For example, if RESULT_REVISIT_CONTENTS is returned the first time $root{fruit}{apples}[0] is traversed, the traversal would look like this:

+-------------------------+-----------------------+-----+-------+
| path                    | value                 | idx | visit |
+-------------------------+-----------------------+-----+-------+
| $root{fruit}            | \$root{fruit}         | 0   | 1     |
| $root{fruit}{apples}    | \$root{fruit}{apples} | 0   | 1     |
| $root{fruit}{apples}[0] | fuji                  | 0   | 1     |
| $root{fruit}{apples}[0] | fuji                  | 0   | 2     |
| $root{fruit}{apples}[1] | macoun                | 1   | 2     |
| $root{fruit}{berry}     | purple                | 1   | 1     |
+-------------------------+-----------------------+-----+-------+

To avoid inadvertent infinite loops, the number of revisits during a traversal of a container is limited (see "revisit_limit"). Containers with multiple parents are traversed once per parent; The limit is reset for each traversal.

RESULT_REVISIT_ROOT

Stop processing and re-start at $root. To avoid inadvertent infinite loops, the number of revisits is limited (see "revisit_limit").

RESULT_REVISIT_ELEMENT

If the current element is not a container, the next element in the container will be visited (just as with "RESULT_CONTINUE").

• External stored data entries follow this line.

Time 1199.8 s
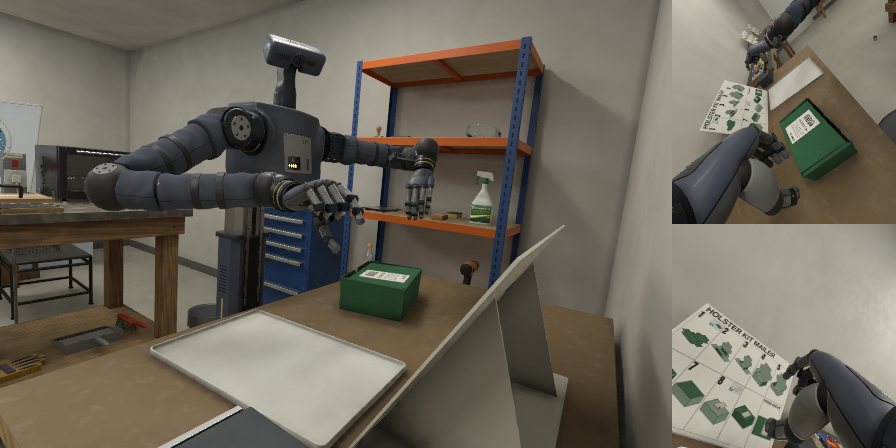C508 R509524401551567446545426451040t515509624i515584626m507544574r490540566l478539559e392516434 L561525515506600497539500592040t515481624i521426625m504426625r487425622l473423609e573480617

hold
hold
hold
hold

If the current element is a container, its contents will be visited, and "$callback" will be invoked on it again afterwards.

During the call to $callback on the container prior to visiting its contents,

$metadata->{pass} & PASS_VISIT_ELEMENT

will be true. During the followup visit

$metadata->{pass} & PASS_REVISIT_ELEMENT

will be true.

For example, If RESULT_REVISIT_ELEMENT is returned when $root{fruit}{apples} is traversed, the traversal would look like this:

+-------------------------+-----------------------+-----+----------------------+
| path                    | value                 | idx | pass                 |
+-------------------------+-----------------------+-----+----------------------+
| $root{fruit}            | \$root{fruit}         | 0   | PASS_VISIT_ELEMENT   |
| $root{fruit}{apples}    | \$root{fruit}{apples} | 0   | PASS_VISIT_ELEMENT   |
| $root{fruit}{apples}[0] | fuji                  | 0   | PASS_VISIT_ELEMENT   |
| $root{fruit}{apples}[1] | macoun                | 1   | PASS_VISIT_ELEMENT   |
| $root{fruit}{apples}    | \$root{fruit}{apples} | 0   | PASS_REVISIT_ELEMENT |
| $root{fruit}{berry}     | purple                | 1   | PASS_VISIT_ELEMENT   |
+-------------------------+-----------------------+-----+----------------------+

Mixed Directives

Some directives can be mixed with "RESULT_REVISIT_CONTENTS" and "RESULT_REVISIT_ELEMENT" by performing a binary OR with them.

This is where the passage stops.